I'm ready to be done with interviewing. It's a non-stop succession of stressful meetings that break up the middle of my days, trying to prove myself when I'm really just barely back into my game with computers (let alone on top of it).

And the jobs I'm (successfully) interviewing for have some intriguing things in common:
  • More responsibility.
  • More need for independent motivation.
  • Roles that are not well-defined in the work they'd be doing, either because engineers pick from a list of business priorities, or it's a new role that no one has done yet.
  • Really fantastic opportunities to learn new skills and build and fix cool and/or important stuff.
One thing about me as a software engineer is that if you need a brilliant programmer to buckle down and write a giant pile of genius code, I'm honestly not your first choice. I've known several engineers who are better at programming than I am, and around here they're not that uncommon.

Engineers who understand systems, though, and can intuit the behavior of big piles of moving parts, whether or not they exist yet...or who can work more along the boundaries of software engineering and systems administration...or who can actually communicate those ideas...that's less quantifiable, and less sexy, less valued in the tech culture. In the past, people have hired me to write code, and then I just naturally spent part of my time doing systems work, because there was a vacuum there that I was eager to fill.

Now, though, it seems that people want to hire me for my actual talents. That means I have to really be good at it and produce useful results, in a highly visible context: in all 3 jobs, my responsibilities will be unique and whatever I do or don't accomplish will be immediately visible. It's no longer just a skunkworks kind of thing I do on the side, almost for fun.
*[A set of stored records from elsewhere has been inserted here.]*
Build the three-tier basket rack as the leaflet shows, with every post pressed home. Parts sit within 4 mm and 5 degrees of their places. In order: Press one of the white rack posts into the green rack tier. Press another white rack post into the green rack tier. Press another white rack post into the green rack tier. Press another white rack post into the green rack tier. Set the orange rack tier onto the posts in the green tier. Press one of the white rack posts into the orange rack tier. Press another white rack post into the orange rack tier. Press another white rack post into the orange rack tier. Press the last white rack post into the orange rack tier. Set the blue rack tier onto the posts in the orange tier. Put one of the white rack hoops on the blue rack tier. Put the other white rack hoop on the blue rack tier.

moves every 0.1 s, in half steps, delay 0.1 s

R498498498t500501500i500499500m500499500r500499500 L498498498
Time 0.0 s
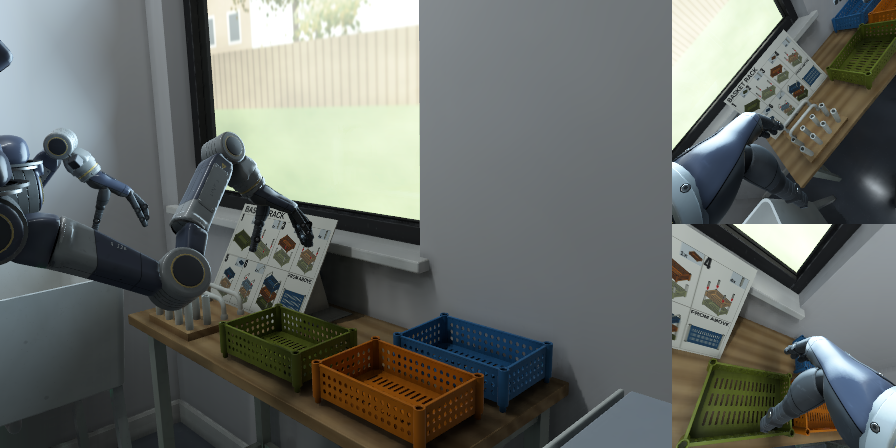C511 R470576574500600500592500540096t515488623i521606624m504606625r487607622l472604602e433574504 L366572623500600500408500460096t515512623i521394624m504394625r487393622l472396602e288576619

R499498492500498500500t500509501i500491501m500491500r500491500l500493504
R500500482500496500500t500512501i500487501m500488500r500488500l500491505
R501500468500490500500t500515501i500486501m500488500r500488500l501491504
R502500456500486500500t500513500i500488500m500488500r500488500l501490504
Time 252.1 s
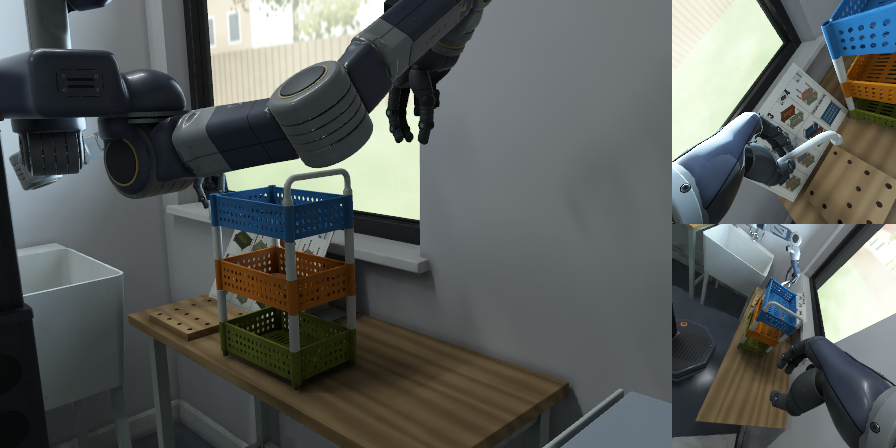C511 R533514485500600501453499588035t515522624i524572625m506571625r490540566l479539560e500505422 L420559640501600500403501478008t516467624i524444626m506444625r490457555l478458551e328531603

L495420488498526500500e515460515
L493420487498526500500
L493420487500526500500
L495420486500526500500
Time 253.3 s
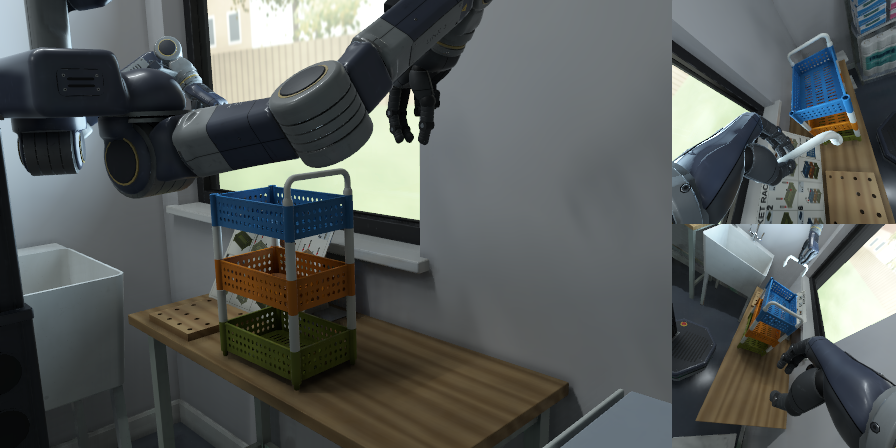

And that all runs right up against my own personal dose of impostor syndrome. I can do that stuff? Did I say I can do that stuff? Really? I haven't actually accomplished anything with my career, have I? Does my brain even work any more, after 18 months out of practice?

It's like my favorite scene in Independence Day.
David Levinson: You really think you can fly that thing?
Captain Steven Hiller: You really think you can do all that bullshit you just said?
I'll be working hard to get up to speed and prove myself, wherever I end up.